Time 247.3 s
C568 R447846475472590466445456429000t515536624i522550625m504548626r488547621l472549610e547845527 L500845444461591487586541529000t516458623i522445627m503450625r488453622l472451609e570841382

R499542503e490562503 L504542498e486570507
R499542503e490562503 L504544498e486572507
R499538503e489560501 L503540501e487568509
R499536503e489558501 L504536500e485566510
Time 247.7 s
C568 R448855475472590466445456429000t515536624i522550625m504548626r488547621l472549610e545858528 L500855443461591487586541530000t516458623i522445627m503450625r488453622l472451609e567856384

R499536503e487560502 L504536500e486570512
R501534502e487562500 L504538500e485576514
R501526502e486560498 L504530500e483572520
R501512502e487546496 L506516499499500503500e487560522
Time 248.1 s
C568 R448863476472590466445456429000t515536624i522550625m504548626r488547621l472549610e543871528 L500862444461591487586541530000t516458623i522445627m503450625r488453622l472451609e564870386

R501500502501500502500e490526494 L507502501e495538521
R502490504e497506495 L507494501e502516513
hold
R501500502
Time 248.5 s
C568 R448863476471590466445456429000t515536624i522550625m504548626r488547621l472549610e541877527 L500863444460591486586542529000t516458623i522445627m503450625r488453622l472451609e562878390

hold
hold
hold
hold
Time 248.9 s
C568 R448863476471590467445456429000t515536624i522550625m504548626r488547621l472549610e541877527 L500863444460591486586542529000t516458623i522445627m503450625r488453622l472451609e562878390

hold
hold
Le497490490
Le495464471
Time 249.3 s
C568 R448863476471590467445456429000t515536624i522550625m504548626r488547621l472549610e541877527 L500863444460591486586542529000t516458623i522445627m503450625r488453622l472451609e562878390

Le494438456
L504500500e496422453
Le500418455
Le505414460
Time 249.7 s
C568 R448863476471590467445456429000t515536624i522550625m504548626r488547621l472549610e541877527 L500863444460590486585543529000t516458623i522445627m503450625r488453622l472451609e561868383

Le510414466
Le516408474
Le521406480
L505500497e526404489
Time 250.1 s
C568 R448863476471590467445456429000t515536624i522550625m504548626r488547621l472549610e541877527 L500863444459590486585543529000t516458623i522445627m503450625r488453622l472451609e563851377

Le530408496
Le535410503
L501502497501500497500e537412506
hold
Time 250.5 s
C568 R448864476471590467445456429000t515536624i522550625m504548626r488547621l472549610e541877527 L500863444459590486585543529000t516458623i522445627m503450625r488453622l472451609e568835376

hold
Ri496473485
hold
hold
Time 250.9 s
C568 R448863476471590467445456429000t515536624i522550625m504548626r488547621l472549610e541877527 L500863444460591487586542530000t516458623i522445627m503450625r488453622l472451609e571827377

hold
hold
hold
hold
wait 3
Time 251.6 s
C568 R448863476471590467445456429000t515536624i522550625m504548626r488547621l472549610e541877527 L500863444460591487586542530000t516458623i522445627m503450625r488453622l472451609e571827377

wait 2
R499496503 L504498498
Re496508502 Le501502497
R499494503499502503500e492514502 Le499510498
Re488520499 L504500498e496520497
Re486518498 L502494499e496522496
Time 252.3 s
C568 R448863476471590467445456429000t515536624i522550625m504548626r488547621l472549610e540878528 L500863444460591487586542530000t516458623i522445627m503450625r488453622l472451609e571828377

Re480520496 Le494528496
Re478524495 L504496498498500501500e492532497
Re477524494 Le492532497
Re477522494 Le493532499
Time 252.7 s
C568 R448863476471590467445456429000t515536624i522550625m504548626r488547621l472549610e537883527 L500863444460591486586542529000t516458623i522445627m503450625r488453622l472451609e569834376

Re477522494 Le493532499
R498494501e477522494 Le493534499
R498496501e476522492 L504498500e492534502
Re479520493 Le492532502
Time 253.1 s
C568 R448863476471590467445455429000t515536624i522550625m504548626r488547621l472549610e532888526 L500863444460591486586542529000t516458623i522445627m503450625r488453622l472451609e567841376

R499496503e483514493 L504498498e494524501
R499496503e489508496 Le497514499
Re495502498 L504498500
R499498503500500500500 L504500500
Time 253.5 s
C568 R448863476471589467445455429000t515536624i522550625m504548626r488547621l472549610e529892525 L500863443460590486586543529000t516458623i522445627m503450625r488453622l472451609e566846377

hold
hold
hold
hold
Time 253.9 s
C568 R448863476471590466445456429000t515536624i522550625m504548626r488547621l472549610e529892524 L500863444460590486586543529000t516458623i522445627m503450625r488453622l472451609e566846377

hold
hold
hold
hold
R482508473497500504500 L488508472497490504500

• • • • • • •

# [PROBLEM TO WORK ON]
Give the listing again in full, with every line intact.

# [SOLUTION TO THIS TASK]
Time 247.3 s
C568 R447846475472590466445456429000t515536624i522550625m504548626r488547621l472549610e547845527 L500845444461591487586541529000t516458623i522445627m503450625r488453622l472451609e570841382

R499542503e490562503 L504542498e486570507
R499542503e490562503 L504544498e486572507
R499538503e489560501 L503540501e487568509
R499536503e489558501 L504536500e485566510
Time 247.7 s
C568 R448855475472590466445456429000t515536624i522550625m504548626r488547621l472549610e545858528 L500855443461591487586541530000t516458623i522445627m503450625r488453622l472451609e567856384

R499536503e487560502 L504536500e486570512
R501534502e487562500 L504538500e485576514
R501526502e486560498 L504530500e483572520
R501512502e487546496 L506516499499500503500e487560522
Time 248.1 s
C568 R448863476472590466445456429000t515536624i522550625m504548626r488547621l472549610e543871528 L500862444461591487586541530000t516458623i522445627m503450625r488453622l472451609e564870386

R501500502501500502500e490526494 L507502501e495538521
R502490504e497506495 L507494501e502516513
hold
R501500502
Time 248.5 s
C568 R448863476471590466445456429000t515536624i522550625m504548626r488547621l472549610e541877527 L500863444460591486586542529000t516458623i522445627m503450625r488453622l472451609e562878390

hold
hold
hold
hold
Time 248.9 s
C568 R448863476471590467445456429000t515536624i522550625m504548626r488547621l472549610e541877527 L500863444460591486586542529000t516458623i522445627m503450625r488453622l472451609e562878390

hold
hold
Le497490490
Le495464471
Time 249.3 s
C568 R448863476471590467445456429000t515536624i522550625m504548626r488547621l472549610e541877527 L500863444460591486586542529000t516458623i522445627m503450625r488453622l472451609e562878390

Le494438456
L504500500e496422453
Le500418455
Le505414460
Time 249.7 s
C568 R448863476471590467445456429000t515536624i522550625m504548626r488547621l472549610e541877527 L500863444460590486585543529000t516458623i522445627m503450625r488453622l472451609e561868383

Le510414466
Le516408474
Le521406480
L505500497e526404489
Time 250.1 s
C568 R448863476471590467445456429000t515536624i522550625m504548626r488547621l472549610e541877527 L500863444459590486585543529000t516458623i522445627m503450625r488453622l472451609e563851377

Le530408496
Le535410503
L501502497501500497500e537412506
hold
Time 250.5 s
C568 R448864476471590467445456429000t515536624i522550625m504548626r488547621l472549610e541877527 L500863444459590486585543529000t516458623i522445627m503450625r488453622l472451609e568835376

hold
Ri496473485
hold
hold
Time 250.9 s
C568 R448863476471590467445456429000t515536624i522550625m504548626r488547621l472549610e541877527 L500863444460591487586542530000t516458623i522445627m503450625r488453622l472451609e571827377

hold
hold
hold
hold
wait 3
Time 251.6 s
C568 R448863476471590467445456429000t515536624i522550625m504548626r488547621l472549610e541877527 L500863444460591487586542530000t516458623i522445627m503450625r488453622l472451609e571827377

wait 2
R499496503 L504498498
Re496508502 Le501502497
R499494503499502503500e492514502 Le499510498
Re488520499 L504500498e496520497
Re486518498 L502494499e496522496
Time 252.3 s
C568 R448863476471590467445456429000t515536624i522550625m504548626r488547621l472549610e540878528 L500863444460591487586542530000t516458623i522445627m503450625r488453622l472451609e571828377

Re480520496 Le494528496
Re478524495 L504496498498500501500e492532497
Re477524494 Le492532497
Re477522494 Le493532499
Time 252.7 s
C568 R448863476471590467445456429000t515536624i522550625m504548626r488547621l472549610e537883527 L500863444460591486586542529000t516458623i522445627m503450625r488453622l472451609e569834376

Re477522494 Le493532499
R498494501e477522494 Le493534499
R498496501e476522492 L504498500e492534502
Re479520493 Le492532502
Time 253.1 s
C568 R448863476471590467445455429000t515536624i522550625m504548626r488547621l472549610e532888526 L500863444460591486586542529000t516458623i522445627m503450625r488453622l472451609e567841376

R499496503e483514493 L504498498e494524501
R499496503e489508496 Le497514499
Re495502498 L504498500
R499498503500500500500 L504500500
Time 253.5 s
C568 R448863476471589467445455429000t515536624i522550625m504548626r488547621l472549610e529892525 L500863443460590486586543529000t516458623i522445627m503450625r488453622l472451609e566846377

hold
hold
hold
hold
Time 253.9 s
C568 R448863476471590466445456429000t515536624i522550625m504548626r488547621l472549610e529892524 L500863444460590486586543529000t516458623i522445627m503450625r488453622l472451609e566846377

hold
hold
hold
hold
R482508473497500504500 L488508472497490504500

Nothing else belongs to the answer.